When deriving a model to represent possible facial expressions, one can take two approaches. The first approach is to derive a model which is based on how the face is perceived. Elements of such a model are things such as perceptible actions (such as ``eyebrow raised'' or ``lips pursed''). This is a top-down approach of sorts; I shall refer to these models as perceptual models.
The second approach is to derive a model from the actual physical structure of the face; that is, to model a substrate of immovable bones with a hinged jaw, a movable or elastic skin over them and, in the middle, the various muscles which exert force on the bones and thereby distort the skin.
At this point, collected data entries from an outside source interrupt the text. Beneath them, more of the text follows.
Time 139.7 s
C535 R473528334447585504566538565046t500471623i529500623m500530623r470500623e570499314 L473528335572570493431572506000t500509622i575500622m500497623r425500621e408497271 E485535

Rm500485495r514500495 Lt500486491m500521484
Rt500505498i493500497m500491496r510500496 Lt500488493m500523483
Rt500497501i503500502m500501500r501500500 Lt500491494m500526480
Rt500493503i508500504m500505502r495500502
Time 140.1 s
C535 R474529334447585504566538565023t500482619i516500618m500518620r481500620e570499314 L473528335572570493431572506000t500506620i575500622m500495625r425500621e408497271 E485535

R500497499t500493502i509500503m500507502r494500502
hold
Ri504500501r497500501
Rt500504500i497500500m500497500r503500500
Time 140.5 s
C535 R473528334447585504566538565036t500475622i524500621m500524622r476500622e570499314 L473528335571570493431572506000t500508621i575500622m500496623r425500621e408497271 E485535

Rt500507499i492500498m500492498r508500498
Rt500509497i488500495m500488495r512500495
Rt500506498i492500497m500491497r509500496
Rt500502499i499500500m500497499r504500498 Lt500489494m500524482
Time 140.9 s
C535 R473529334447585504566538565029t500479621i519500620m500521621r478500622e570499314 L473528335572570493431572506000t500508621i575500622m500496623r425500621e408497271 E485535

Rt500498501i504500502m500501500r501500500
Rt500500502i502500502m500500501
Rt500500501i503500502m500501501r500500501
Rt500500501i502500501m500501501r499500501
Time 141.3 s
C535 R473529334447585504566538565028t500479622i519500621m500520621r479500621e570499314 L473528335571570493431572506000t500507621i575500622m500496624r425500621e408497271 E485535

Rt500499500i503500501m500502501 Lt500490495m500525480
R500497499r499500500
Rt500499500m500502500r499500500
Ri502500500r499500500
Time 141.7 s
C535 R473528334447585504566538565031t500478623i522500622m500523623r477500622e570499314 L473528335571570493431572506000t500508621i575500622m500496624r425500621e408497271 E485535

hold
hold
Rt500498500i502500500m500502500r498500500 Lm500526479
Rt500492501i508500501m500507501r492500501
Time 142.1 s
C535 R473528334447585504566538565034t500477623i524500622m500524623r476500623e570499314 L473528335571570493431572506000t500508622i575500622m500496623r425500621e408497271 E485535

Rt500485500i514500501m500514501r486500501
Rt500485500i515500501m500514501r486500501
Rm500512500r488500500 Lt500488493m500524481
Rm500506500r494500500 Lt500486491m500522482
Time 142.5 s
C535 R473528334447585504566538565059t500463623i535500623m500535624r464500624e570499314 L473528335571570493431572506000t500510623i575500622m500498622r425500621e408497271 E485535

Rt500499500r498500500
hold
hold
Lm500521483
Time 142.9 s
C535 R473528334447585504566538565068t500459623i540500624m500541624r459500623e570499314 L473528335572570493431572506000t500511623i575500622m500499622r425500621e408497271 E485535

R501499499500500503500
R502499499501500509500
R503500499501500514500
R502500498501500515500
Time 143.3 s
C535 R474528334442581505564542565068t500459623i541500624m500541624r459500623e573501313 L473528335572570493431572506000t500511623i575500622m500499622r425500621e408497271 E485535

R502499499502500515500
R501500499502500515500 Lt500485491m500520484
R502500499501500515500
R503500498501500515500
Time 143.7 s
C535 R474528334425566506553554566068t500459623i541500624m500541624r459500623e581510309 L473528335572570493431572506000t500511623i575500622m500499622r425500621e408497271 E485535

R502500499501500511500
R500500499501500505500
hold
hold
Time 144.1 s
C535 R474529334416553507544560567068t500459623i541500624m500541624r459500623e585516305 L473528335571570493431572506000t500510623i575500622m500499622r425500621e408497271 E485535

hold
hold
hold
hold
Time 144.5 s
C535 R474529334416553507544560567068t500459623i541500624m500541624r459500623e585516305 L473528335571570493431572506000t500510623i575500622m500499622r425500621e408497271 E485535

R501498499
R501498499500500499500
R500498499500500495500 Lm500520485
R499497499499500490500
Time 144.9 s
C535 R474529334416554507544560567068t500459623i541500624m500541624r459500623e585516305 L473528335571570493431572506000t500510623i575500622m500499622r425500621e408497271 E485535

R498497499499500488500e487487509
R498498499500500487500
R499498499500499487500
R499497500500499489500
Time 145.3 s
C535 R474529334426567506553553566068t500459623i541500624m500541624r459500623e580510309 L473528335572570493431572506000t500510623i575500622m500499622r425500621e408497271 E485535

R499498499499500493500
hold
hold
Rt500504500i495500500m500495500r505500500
As opposed to the first approach, this is a bottom-up approach; I shall term models of this sort anatomical models.
While the term ``facial model'' could be applied to any method of notation which describes a facial expression, and thus one could, in the extreme case, consider modalities such as natural-language descriptions and digitally-encoded photographs to be examples of facial models, these are clearly not useful to us; while an English-language description of a facial expression may be easily understood and visualised by a human being, it is not very useful when one wishes to process the facial information using a computer. (However, one of the aims of my project was to create a system that would allow someone who has such an intuitive description in mind to be able to easily find the appropriate expression in the facial model.) Images such as photographs are not useful in this application because they are not concise; a photograph contains a lot of information in an unstructured form; there is no one-to-one correspondence between, say, a set of pixels in the image and a facial parameter.